The calldata field is the parameters required for the handler. The exact serialization is defined for each handler.

ERC20 & ERC721 Handlers

These handlers share a lot of similarities.

These handlers are responsible for transferring ERC assets. They should provide the ability for the bridge to take ownership of tokens and release tokens to execute transfers.

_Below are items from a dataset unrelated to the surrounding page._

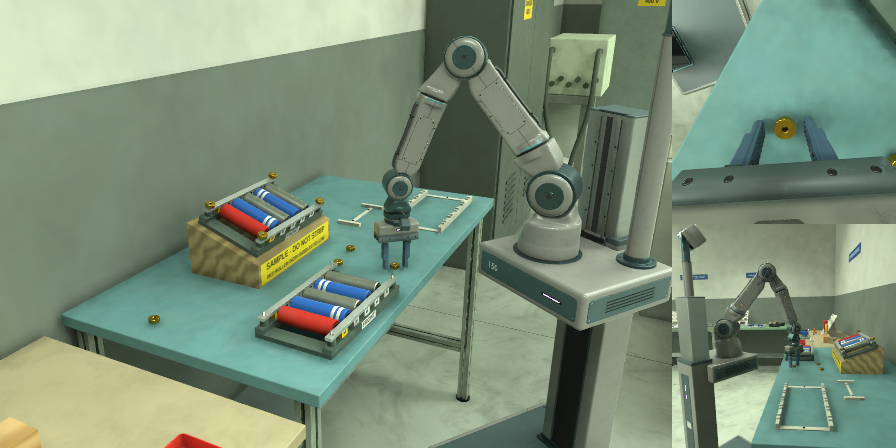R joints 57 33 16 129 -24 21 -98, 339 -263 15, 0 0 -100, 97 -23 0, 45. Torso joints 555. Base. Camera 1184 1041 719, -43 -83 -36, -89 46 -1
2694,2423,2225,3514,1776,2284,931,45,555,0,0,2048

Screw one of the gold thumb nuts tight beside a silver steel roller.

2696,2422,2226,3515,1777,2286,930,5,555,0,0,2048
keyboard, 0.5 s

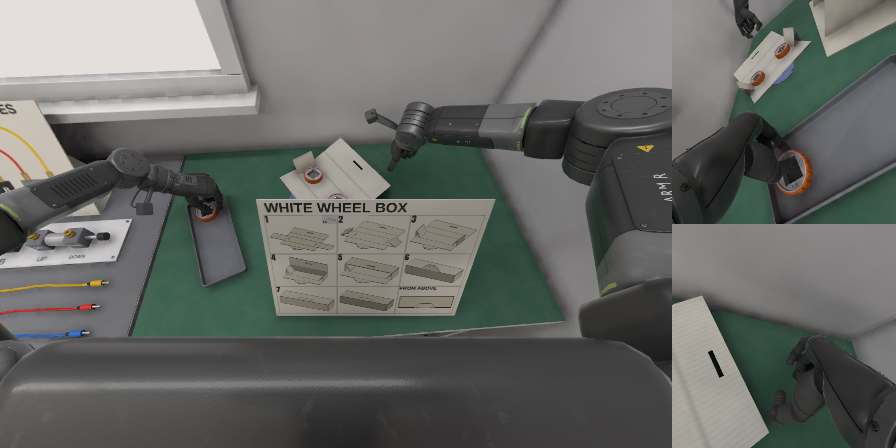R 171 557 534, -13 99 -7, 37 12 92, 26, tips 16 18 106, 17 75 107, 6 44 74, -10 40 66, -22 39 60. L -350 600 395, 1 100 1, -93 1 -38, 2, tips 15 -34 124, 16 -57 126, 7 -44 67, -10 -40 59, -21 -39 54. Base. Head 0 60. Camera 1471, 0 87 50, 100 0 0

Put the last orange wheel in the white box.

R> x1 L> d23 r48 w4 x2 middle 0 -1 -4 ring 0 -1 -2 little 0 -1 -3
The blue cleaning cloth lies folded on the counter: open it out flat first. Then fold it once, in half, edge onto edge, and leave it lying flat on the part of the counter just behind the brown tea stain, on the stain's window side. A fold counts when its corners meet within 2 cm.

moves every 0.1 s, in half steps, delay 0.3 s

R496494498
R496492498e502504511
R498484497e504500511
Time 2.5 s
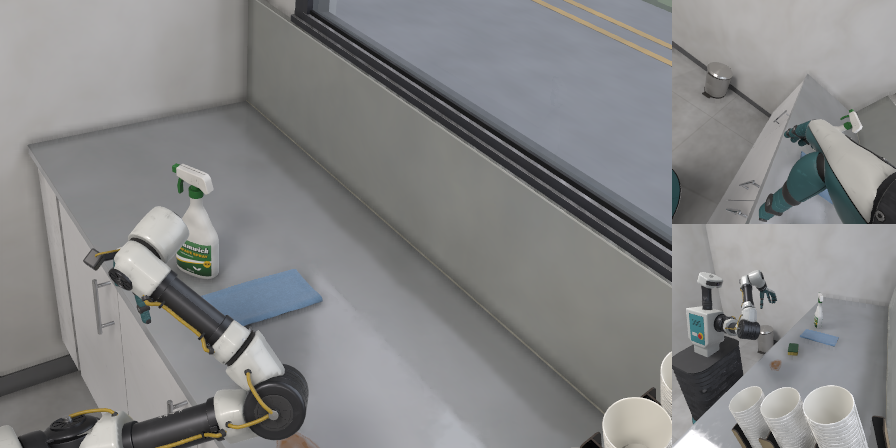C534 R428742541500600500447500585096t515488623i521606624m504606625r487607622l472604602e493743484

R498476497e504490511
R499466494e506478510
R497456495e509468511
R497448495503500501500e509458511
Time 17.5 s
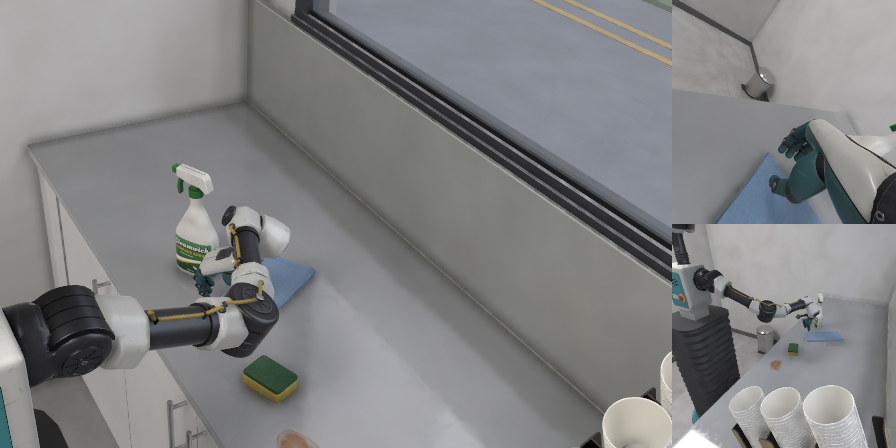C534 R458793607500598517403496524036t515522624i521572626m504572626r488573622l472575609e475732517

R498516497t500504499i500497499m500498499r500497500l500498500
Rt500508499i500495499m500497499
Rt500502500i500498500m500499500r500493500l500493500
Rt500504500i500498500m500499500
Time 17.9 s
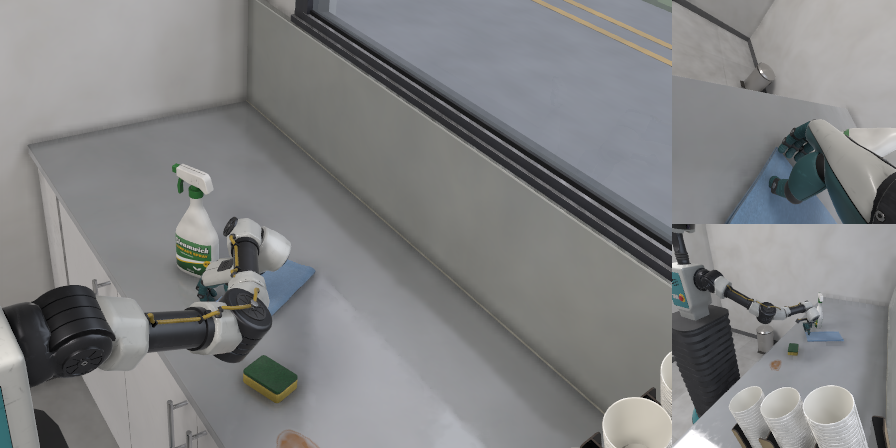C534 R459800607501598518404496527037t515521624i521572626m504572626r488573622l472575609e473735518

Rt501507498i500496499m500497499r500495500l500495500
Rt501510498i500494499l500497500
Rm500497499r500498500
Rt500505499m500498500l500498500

Different configurations may require different interface interactions. For example, it may make sense to mint and burn a token that is originally from another chain. If supply needs to be controlled, transferring tokens in and out of a reserve may be desired instead. To support either case handlers should associate each resource ID/token contract with one of these:

  • transferFrom() - The user approves the handler to move the tokens prior to initiating the transfer. The handler will call transferFrom() as part of the transfer initiation. For the inverse, the handler will call transfer() to release tokens from the handlers ownership.
  • mint()/burn() - The user approves the handler to move the tokens prior to initiating the transfer. The handler will call burnFrom() as part of the transfer initiation. For the inverse, the handler will call mint() to release tokens to the recipient (and must have privileges to do so).

ERC20 Handler

Calldata for deposit()

Data Type Location
Amount uint256 0 - 31
Recipient Address Length uint256 32 - 63
Recipient Address bytes 63 - END

Calldata for executeDeposit()

Data Type Location
Amount uint256 0 - 31
Recipient Address Length uint256 32 - 63
Recipient Address bytes 64 - END

ERC721 Handler

Metadata

The tokenURI should be used as the metadata field if the contract supports the Metadata extension (interface ID 0x5b5e139f).

Calldata for deposit()

Data Type Location
TokenID uint256 0 - 31
Recipient Address Length uint256 32 - 63
Recipient Address bytes 63 - END

Calldata for executeDeposit()

Data Type Location
TokenID uint256 0 - 31
Recipient Address Length uint256 32 - 63
Recipient Address bytes 64 - 95
Metadata Length uint256 96 - 127
Metadata bytes 128 - END

Generic Handler

As well as associating a resource ID to a contract address, the generic handler should allow specific functions on those contracts to be used. To allow for this we must:

  1. Use function selectors to identify functions.
  2. Require functions that accept bytes as a the only parameter OR require the data already be ABI encoded for the function

Deposit

In a generic context, a deposit is simply the initiation of a transfer of a piece of data. To (optionally) allow this data to be validated for transfer the deposit mechanism should pass the data to a specified function and proceed with the transfer if the call succeeds (ie. does not revert). A function selector of 0x00 should skip the deposit function call.

Execute

An execution function must be specified. When executeDeposit() is called on the handler it should pass the metadata field to the specified function.

Calldata for deposit()

Data Type Location
Metadata Length uint256 0 - 31
Metadata bytes 32 - END

Calldata for execute()

Data Type Location
Metadata Length uint256 0 - 31
Metadata bytes 32 - END

Administration

The contracts should be controlled by an admin account. This should control the relayer set, manage the resource IDs, and specify the handlers. It should also be able to pause and unpause transfers at any times.